3. Структура и интонация: от заклинания к прозрению
Стихотворение начинается с энергичного, почти отчаянного заклинания («явитесь все сразу!»). Затем следует поток обращений, где интонация меняется от мольбы к дружескому пристукиванию, к горькому сочувствию, к требованию. Середина текста — кульминация призыва, нагнетание имён. Далее тон становится аналитическим и горьким (анализ кризиса отцов и детей, отсутствия героя). Финал — резкая, афористичная смена парадигмы, звучащая как приговор и как единственная надежда. Рифма и ритм нарочито просты, даже газетны, что приближает речь к прямому, публичному высказыванию, манифесту.
4. Связь с традицией и уникальность Ложкина
В. Маяковский («Во весь голос»): Пафос прямого разговора с современниками и потомками, позиция поэта как организатора жизни. Тот же гигантизм жеста.
А. Блок («Скифы»): Ощущение кризиса цивилизации, обращение к историческим силам (у Блока — к стихии, у Ложкина — к культурной традиции) как к спасительным.
И. Бродский: Диалог с культурной традицией как с живым пространством, где все современники. Интеллектуальная разработка ключевого вопроса эпохи.

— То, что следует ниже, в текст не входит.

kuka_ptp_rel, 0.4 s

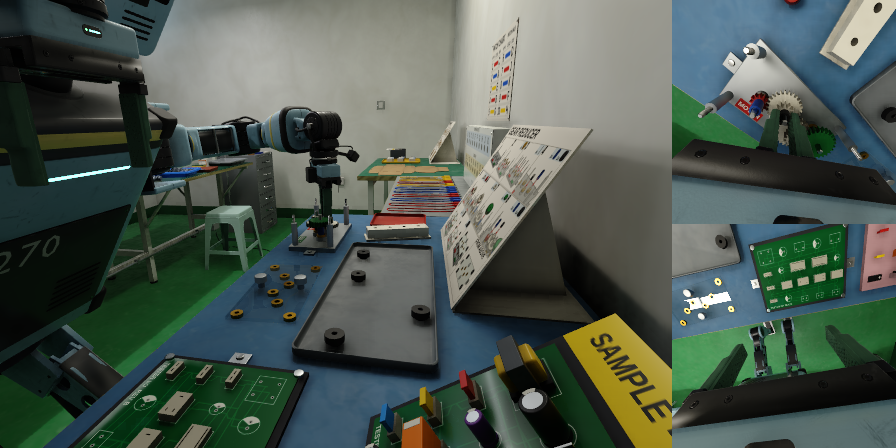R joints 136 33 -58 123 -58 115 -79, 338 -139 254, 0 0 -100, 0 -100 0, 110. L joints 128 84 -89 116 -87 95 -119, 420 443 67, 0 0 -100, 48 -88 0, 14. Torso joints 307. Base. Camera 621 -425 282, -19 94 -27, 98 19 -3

Сами перечисленные классики: Текст — пример глубокой интертекстуальности, где каждый называемый автор становится частью словаря и мышления Ложкина.
Уникальность Ложкина: Он совершает невероятный жест: собирает собор русских классиков на свой поэтический спиритический сеанс. Он разговаривает с ними не как исследователь или ученик, а как равный, как наследник, требующий исполнения неких духовных обязательств. Он ставит им диагноз современности и просит у них лекарства. Его финальный вопрос — это гениальная смена оптики: от поиска рецепта счастья (что делать) к поиску антидота от несчастья (чего не делать). Это поэзия, которая пытается выполнить роль культурной терапии, очищая поле от мусора, чтобы могло прорасти живое.
Вывод:
«Что не делать?» — это стихотворение-диагноз и стихотворение-прорыв. Ложкин фиксирует состояние культурной амнезии и беспомощности, когда великое наследие существует как набор цитат, но не как действующая сила. Его отчаянный призыв к классикам — это попытка вдохнуть в них новую жизнь, сделать их соучастниками преодоления современного тупика. Центральный переворот вопроса с «делать» на «не делать» знаменует переход от утопического активизма XIX-XX веков к этическому минимализму XXI века. Это поэзия не созидания, а очищения. Задача поэта видится не в том, чтобы дать новый ответ, а в том, чтобы найти и назвать тот яд, тот ложный путь, от которого нужно отказаться, чтобы у жизни появился шанс. В этом тексте Ложкин окончательно утверждает себя не просто как наследника традиции, а как её стража, судью и врача, пытающегося спасти пациента по имени «русская культура» и «русская жизнь» с помощью шока от столкновения с её же собственными, недосягаемо высокими мерками.